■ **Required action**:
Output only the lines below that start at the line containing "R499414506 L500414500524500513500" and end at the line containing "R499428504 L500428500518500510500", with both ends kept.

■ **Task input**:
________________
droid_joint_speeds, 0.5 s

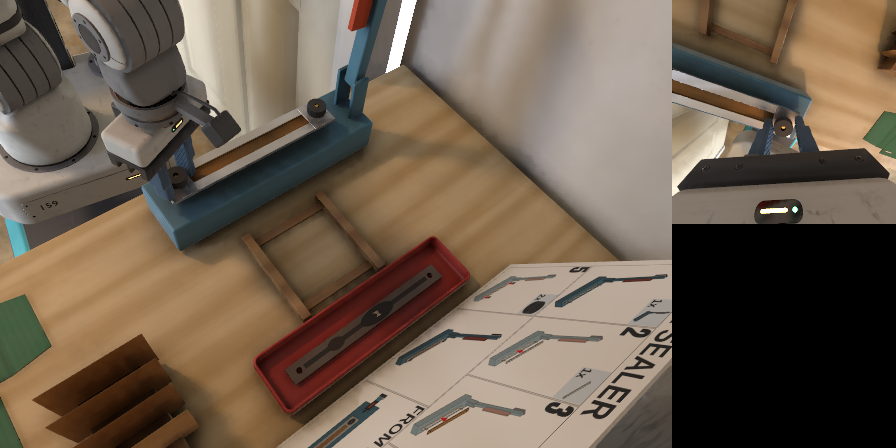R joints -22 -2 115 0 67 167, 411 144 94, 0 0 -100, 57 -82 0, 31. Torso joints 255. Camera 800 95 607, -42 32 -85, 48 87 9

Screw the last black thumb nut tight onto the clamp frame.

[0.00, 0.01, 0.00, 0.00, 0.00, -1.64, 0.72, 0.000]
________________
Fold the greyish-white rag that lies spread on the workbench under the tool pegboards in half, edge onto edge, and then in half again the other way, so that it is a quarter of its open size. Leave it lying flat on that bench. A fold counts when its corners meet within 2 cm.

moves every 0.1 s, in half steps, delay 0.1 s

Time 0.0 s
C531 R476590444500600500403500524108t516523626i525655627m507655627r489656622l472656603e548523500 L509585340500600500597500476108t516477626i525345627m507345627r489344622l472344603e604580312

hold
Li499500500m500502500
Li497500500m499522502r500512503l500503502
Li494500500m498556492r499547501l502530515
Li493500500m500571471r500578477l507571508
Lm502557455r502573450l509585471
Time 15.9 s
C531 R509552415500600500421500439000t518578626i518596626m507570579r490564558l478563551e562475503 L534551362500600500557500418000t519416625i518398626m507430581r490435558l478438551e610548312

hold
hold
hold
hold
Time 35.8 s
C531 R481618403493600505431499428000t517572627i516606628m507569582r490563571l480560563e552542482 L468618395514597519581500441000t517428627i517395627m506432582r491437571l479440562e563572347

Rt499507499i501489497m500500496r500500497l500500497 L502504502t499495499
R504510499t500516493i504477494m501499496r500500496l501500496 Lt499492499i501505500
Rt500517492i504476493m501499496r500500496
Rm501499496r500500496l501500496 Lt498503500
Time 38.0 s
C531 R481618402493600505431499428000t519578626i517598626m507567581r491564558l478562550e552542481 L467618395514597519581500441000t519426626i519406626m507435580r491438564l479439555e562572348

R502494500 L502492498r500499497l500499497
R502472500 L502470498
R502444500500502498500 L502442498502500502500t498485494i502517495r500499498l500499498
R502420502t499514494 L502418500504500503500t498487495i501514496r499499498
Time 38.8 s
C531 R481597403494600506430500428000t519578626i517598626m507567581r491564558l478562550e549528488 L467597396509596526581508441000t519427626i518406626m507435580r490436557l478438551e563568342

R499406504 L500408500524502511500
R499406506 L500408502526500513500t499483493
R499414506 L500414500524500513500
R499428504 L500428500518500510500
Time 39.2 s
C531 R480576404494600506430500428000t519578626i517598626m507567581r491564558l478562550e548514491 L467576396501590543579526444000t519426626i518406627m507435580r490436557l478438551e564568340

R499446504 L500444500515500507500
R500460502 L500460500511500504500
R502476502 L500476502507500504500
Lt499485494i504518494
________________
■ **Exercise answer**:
R499414506 L500414500524500513500
R499428504 L500428500518500510500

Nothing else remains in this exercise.